Time/Energy/Objects falls into the category of "noise objects" because the transformations that occur in the Scan Processor through the modulations of waveforms not only produce an endless visual process consisting of the interplay of horizontal and vertical synchronization pulses, but at the same time, bring forth the "noise" of a void image as it is bent, spread, and compressed. Where Woody regards these "energy objects" as models of images, it can be added that these experiments reveal the meaning of the "matrix" of electronic imagery, which lies in unstructured energy and encompasses the potential of all possible forms of imagery.

With the Scan Processor, abstract imagery that has no external source can be generated from the "magnetic material" itself. For Woody, this tool allowed deeper research into the appearance of the "frame structure" of the electronic image. His electronic experiments are, in a way, comparable to the notational experiments in natural sciences, because Woody’s aim is to define a syntax of organizing energy where the operation and the apparent forms are related to each other in a syntactic order. In his notes on Didactic Video: Organizational Models of the Electronic Image, Woody explains the role of the Scan Processor regarding the possibility to control video processes: "Emphasis has shifted towards recognition of a time/energy/object and its programmable building element — the waveform... The majority of images, still or moving, are based on their capture from the visible world with the help of the camera-obscura principle through a process involving the interaction of light with a photo-emulsion surface... Contrary to this, the conversion of light into energy potentials during electronic image forming is achieved sequentially, giving particular significance to the construction of the referential time frame... The possibility of disregarding this organizational principle and realizing instead a total absence of such a process in certain modes of electronic image forming has interested me the most.
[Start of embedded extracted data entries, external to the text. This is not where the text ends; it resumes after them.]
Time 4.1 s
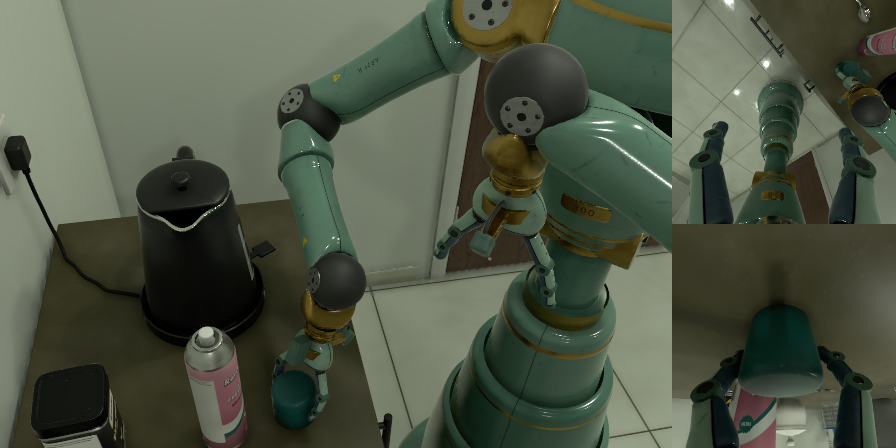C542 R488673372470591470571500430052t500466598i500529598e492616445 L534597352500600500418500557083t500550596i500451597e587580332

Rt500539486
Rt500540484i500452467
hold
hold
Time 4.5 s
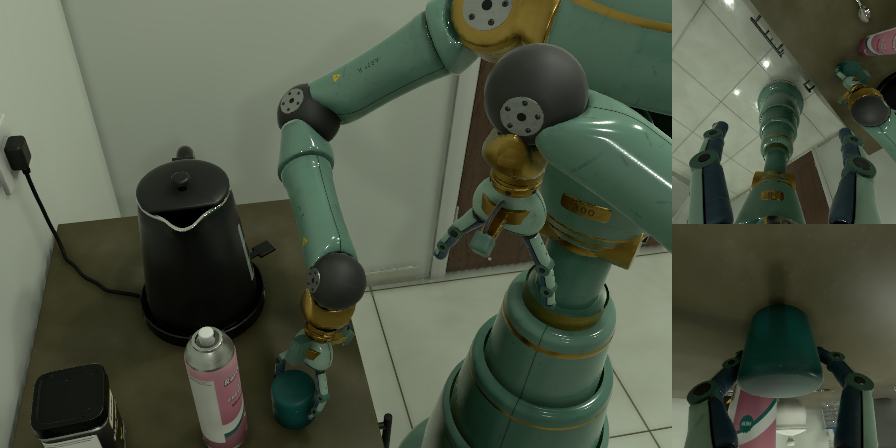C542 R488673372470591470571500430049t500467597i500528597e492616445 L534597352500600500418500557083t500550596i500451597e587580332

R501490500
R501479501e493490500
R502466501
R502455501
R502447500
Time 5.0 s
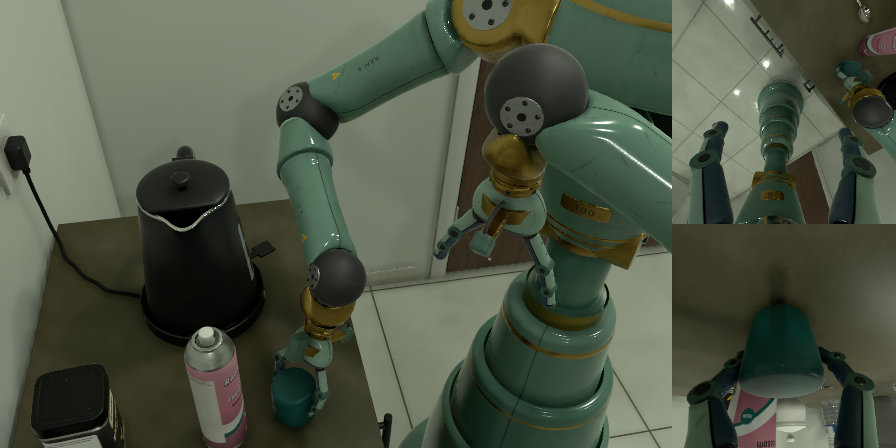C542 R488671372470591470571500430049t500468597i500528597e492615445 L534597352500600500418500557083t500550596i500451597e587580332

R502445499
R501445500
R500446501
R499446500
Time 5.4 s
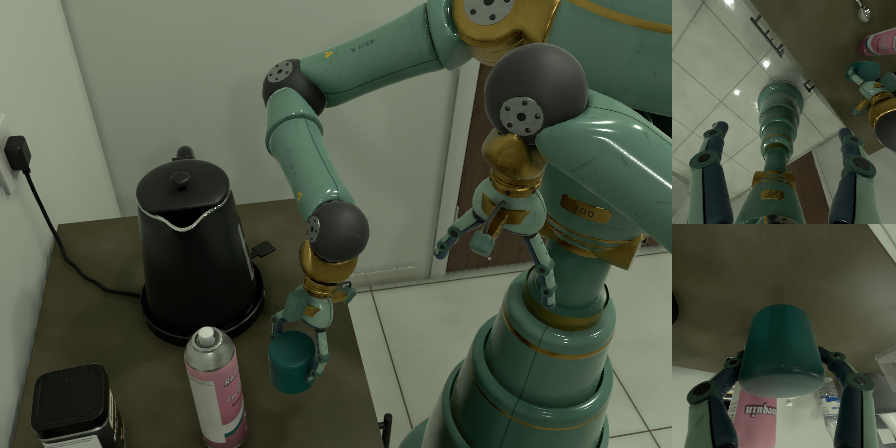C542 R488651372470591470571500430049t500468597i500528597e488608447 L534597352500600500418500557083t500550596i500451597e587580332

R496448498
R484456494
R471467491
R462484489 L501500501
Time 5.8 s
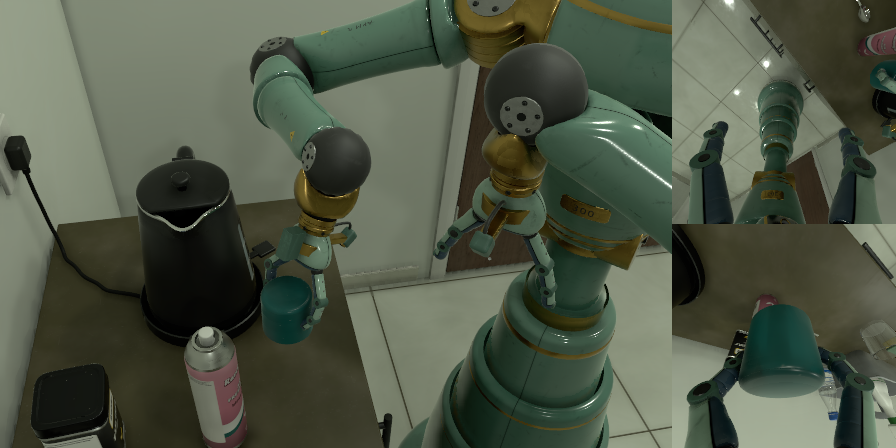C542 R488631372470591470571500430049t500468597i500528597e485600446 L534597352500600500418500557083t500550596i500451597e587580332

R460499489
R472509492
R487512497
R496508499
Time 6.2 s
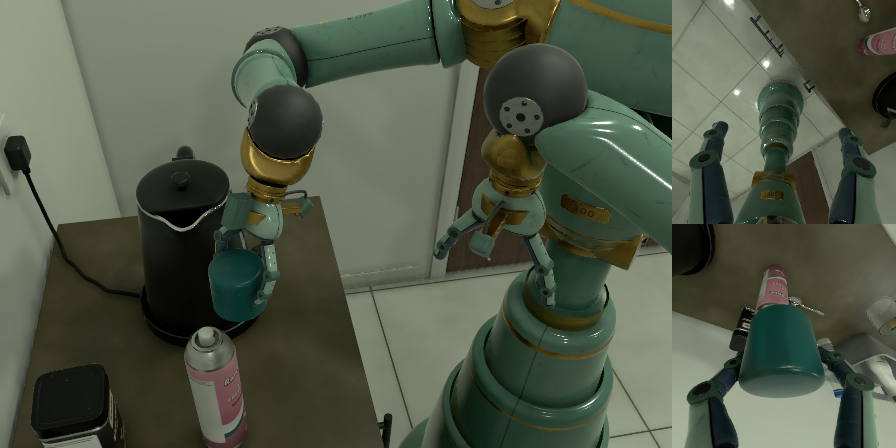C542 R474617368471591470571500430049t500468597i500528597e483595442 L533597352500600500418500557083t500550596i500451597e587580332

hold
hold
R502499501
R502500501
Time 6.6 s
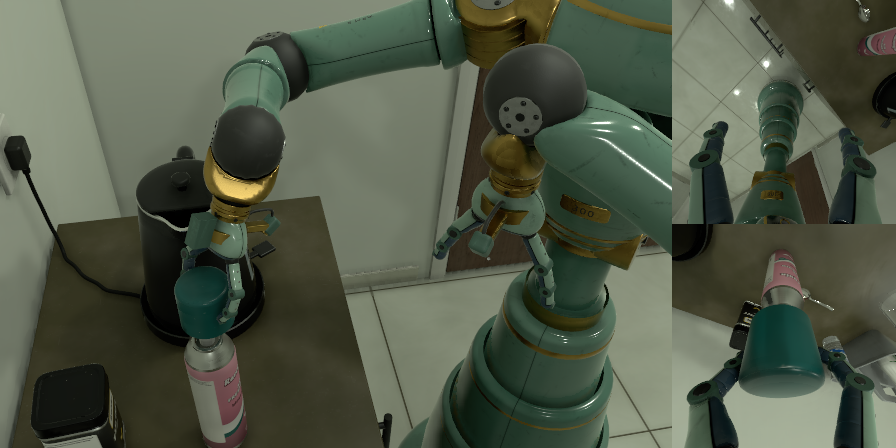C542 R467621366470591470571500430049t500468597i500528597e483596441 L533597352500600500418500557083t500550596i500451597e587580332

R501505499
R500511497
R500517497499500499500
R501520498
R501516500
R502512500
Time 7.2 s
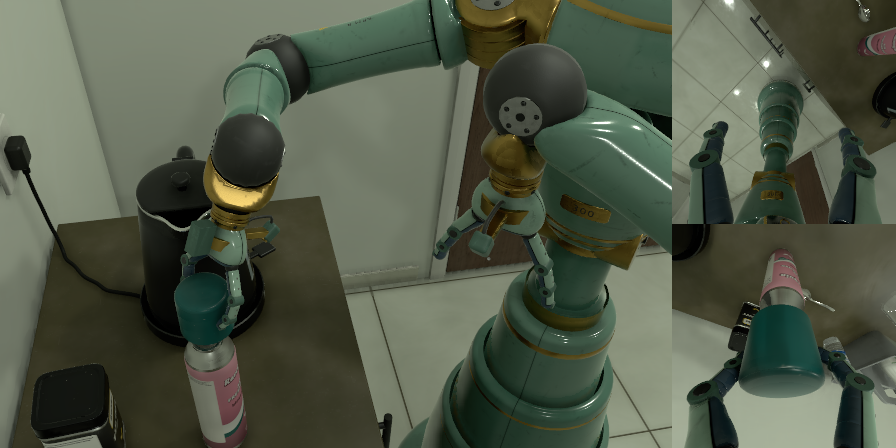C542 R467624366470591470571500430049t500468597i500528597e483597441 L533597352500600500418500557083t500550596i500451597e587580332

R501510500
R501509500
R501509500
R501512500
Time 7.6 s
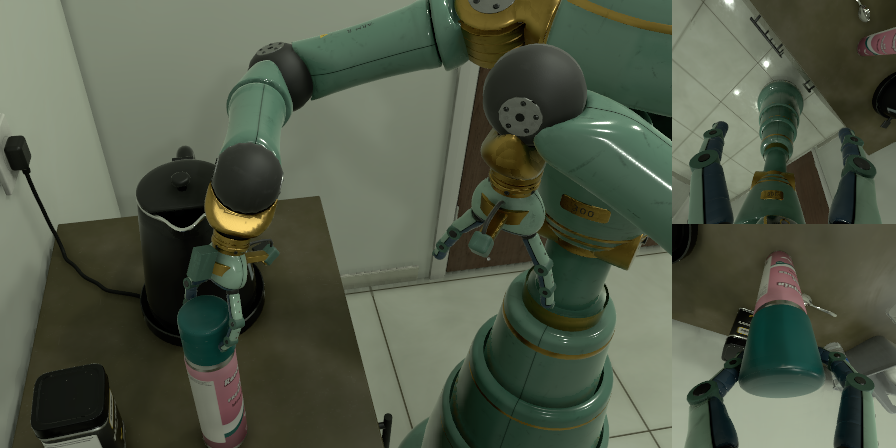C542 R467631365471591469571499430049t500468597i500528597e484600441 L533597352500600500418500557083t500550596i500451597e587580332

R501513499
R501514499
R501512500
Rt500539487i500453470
The result has been an inevitable descent into the analysis of smaller and smaller time-sequences, a process necessary to understanding wave formations, their components, and the process of their synthesis and programmability. To me this indicates a point of departure from light/space image models closely linked to and dependent upon visual-perceptual references and maintained through media based on the camera-obscura principle. It now becomes possible to move precisely and directly between a conceptual model and a constructed image." (W.V.)
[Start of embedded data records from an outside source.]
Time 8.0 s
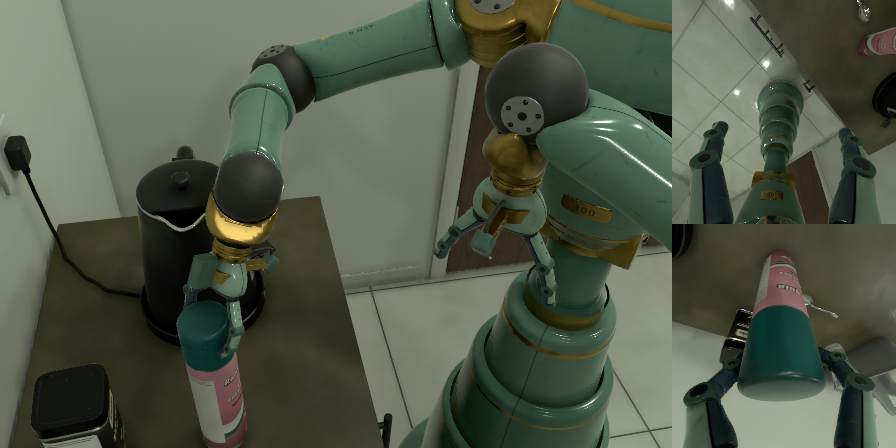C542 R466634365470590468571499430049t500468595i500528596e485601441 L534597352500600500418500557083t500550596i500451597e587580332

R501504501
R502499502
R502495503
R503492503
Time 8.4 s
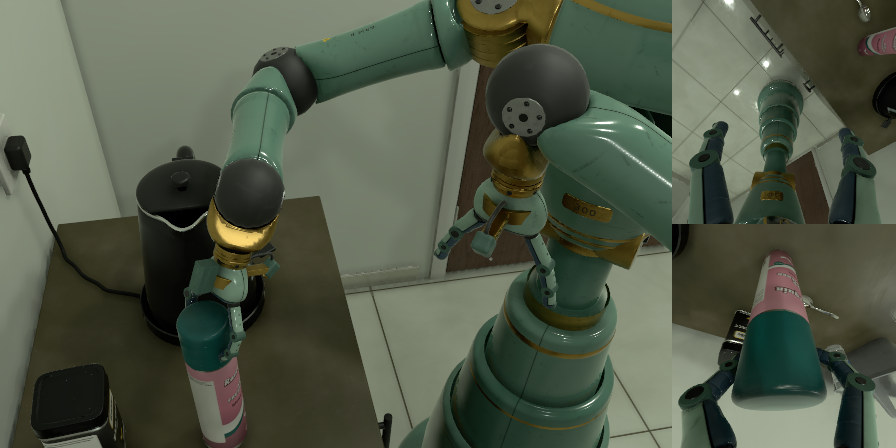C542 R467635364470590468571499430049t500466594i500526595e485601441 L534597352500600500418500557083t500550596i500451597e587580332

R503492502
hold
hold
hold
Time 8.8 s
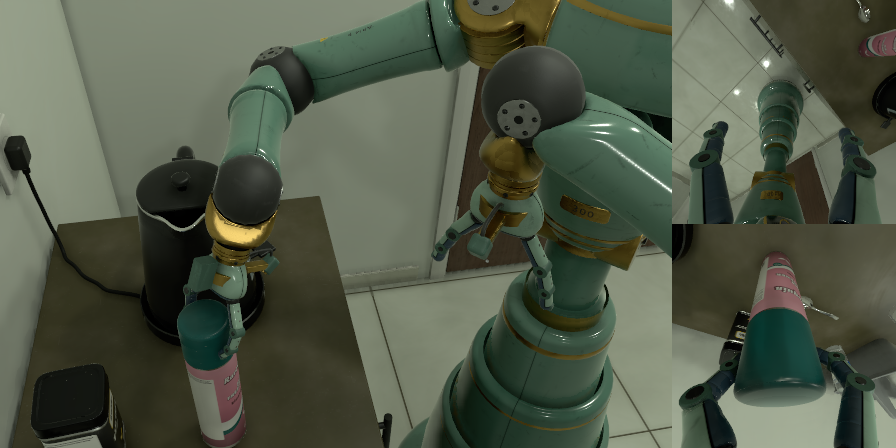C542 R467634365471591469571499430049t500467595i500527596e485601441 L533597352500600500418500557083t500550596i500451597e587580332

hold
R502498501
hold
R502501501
Yvonne Spielmann © 2004 FDL

(1) The performances of 1970-1978 use switcher, keyer (since 1977 including a computer interface) and analog computers, while the latter performances of the 1990’s use MIDI protocol for real time manipulation of stored images on a videodisc.

(2) "A colorizer is an instrument with which 'artificial’ electronic color can be added to a black-and-white picture. Through internal circuitry, a chrominance signal, or signal subcarrier containing color information, is electronically generated and integrated with the monochrome luminance signal. In real time, the user can select colors of specific identities as well as the areas of the monochrome picture in which each color is to be intersected... For example, one could decide that all areas of the lowest luminance — dark grey to black — will be colorized blue, while areas of white, or the highest luminance turn orange... By comparison with the colorizing techniques of other artists, the Vasulkas’ use of Eric Siegel’s Dual Colorizer is controlled, almost subdued in effect." John Minkowsky, "Five Tapes — Woody and Steina Vasulka" in Program Notes for The Moving Image State-Wide: 13 Tapes by 8 Videomakers. Programmed and distributed by Media Study/Buffalo, op. cit., p. (3).